"Окунаем пальцы ног в воду".
"Верно".
"И что ты думаешь?"
Она поцеловала меня в щеку. "Я думаю, что это то, что ты хочешь сделать, поэтому ты должен это сделать. Только обещай, что мне не придется проводить время в Спрингфилде".
Перед тем как нажать на курок, мне нужно было в последний раз проконсультироваться с одним человеком. В начале года моя мать заболела, и у нее диагностировали рак матки.
Прогноз был плохим. По крайней мере, раз в день мысль о ее потере заставляла мое сердце сжиматься. Я прилетел на Гавайи сразу после того, как она получила новости, и с облегчением обнаружил, что она выглядит как обычно и находится в хорошем расположении духа. Она призналась, что ей было страшно, но она хотела, чтобы ее лечение было как можно более агрессивным.
"Я никуда не уйду, — сказала она, — пока вы не подарите мне внуков".

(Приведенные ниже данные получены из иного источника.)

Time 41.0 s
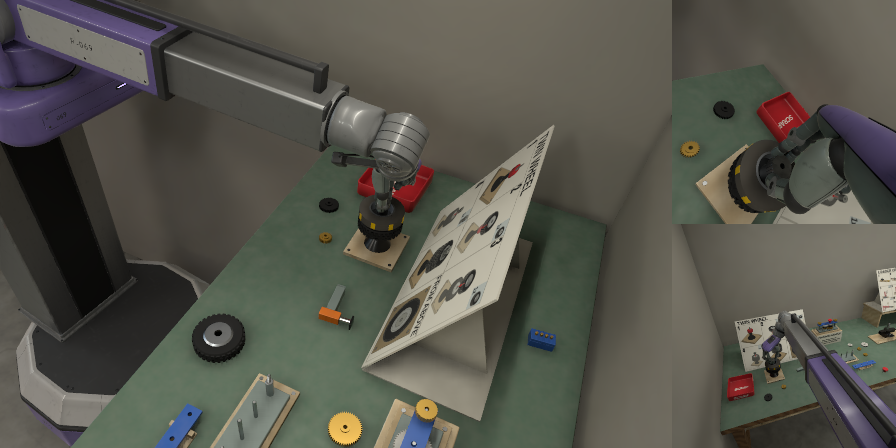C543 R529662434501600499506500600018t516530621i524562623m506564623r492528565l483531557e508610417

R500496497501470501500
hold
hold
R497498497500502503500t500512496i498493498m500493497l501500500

Она восприняла новость о моем возможном участии в выборах в сенат штата со свойственным ей энтузиазмом, настаивая, чтобы я рассказал ей все подробности. Она признала, что это будет много работы, но моя мама никогда не считала тяжелую работу чем-то хорошим.
"Убедитесь, что Мишель не против", — сказала она. "Не то чтобы я была экспертом по браку. И не смей использовать меня как оправдание, чтобы не делать этого. У меня и без того хватает забот, чтобы чувствовать, что все откладывают свою жизнь на потом. Это нездорово, понимаешь?".
"Понятно".
Через семь месяцев после постановки диагноза ситуация изменилась в худшую сторону. В сентябре мы с Мишель полетели в Нью-Йорк, чтобы вместе с Майей и моей мамой попасть на консультацию к специалисту в клинику Memorial Sloan Kettering. В середине курса химиотерапии она физически преобразилась. Ее длинные темные волосы исчезли, глаза казались впалыми. Хуже того, по оценке специалиста, ее рак находился на четвертой стадии, и возможности лечения были ограничены. Наблюдая за тем, как моя мама сосет кубики льда, потому что ее слюнные железы отключились, я изо всех сил старалась сделать храброе лицо. Я рассказывала ей смешные истории о своей работе и пересказывала сюжет фильма, который только что посмотрела. Мы смеялись, когда Майя — она была на девять лет младше меня и тогда училась в Нью-Йоркском университете — напомнила мне, каким властным старшим братом я был. Я держал маму за руку, проверяя, удобно ли ей, прежде чем она улеглась отдохнуть. Затем я вернулся в гостиничный номер и заплакал.
Именно во время этой поездки в Нью-Йорк я предложила маме пожить у нас в Чикаго; бабушка была слишком стара, чтобы ухаживать за ней постоянно. Но моя мать, всегда являвшаяся архитектором своей судьбы, отказалась. "Лучше я буду в знакомом и теплом месте", — сказала она, глядя в окно. Я сидела, чувствуя себя беспомощной, и думала о том, какой длинный путь она прошла за свою жизнь, каким неожиданным должен был быть каждый шаг на этом пути, полным счастливых случайностей. Я ни разу не слышал, чтобы она зацикливалась на разочарованиях. Вместо этого она, казалось, находила маленькие радости повсюду.
До этого.
"Жизнь странная штука, не так ли?" — мягко сказала она.
Так и было.
Следуя совету матери, я бросилась в свою первую политическую кампанию. Мне смешно вспоминать, какая это была пустая операция — не более сложная, чем кампания в студенческий совет. Не было ни опросников, ни исследователей, ни закупок на телевидении или радио. Мое объявление 19 сентября 1995 года состоялось в гостинице Ramada Inn в Гайд-парке, с крендельками и чипсами и парой сотен сторонников — вероятно, четверть из них были родственниками Мишель. Наша предвыборная литература состояла из карточки размером восемь на четыре дюйма с моей фотографией, похожей на паспорт, нескольких строк биографии и четырех или пяти пунктов, которые я набрала на компьютере. Я распечатал ее в Kinko's.
Я не преминул нанять двух политических ветеранов, с которыми познакомился, работая над проектом "Голосуй! Кэрол Энн Харвелл, руководитель моей кампании, была высокой и нахальной, ей было около сорока лет, и она работала в офисе в Вест-Сайде. Хотя она казалась неудержимо веселой, она знала толк в жесткой чикагской политике. Рон Дэвис, большой медведь-гризли, был нашим полевым директором и экспертом по петициям. У него было седое афро, нечесаные волосы на лице и очки в толстой проволочной оправе, его массу скрывала расстегнутая черная рубашка, которую он, казалось, носил каждый день.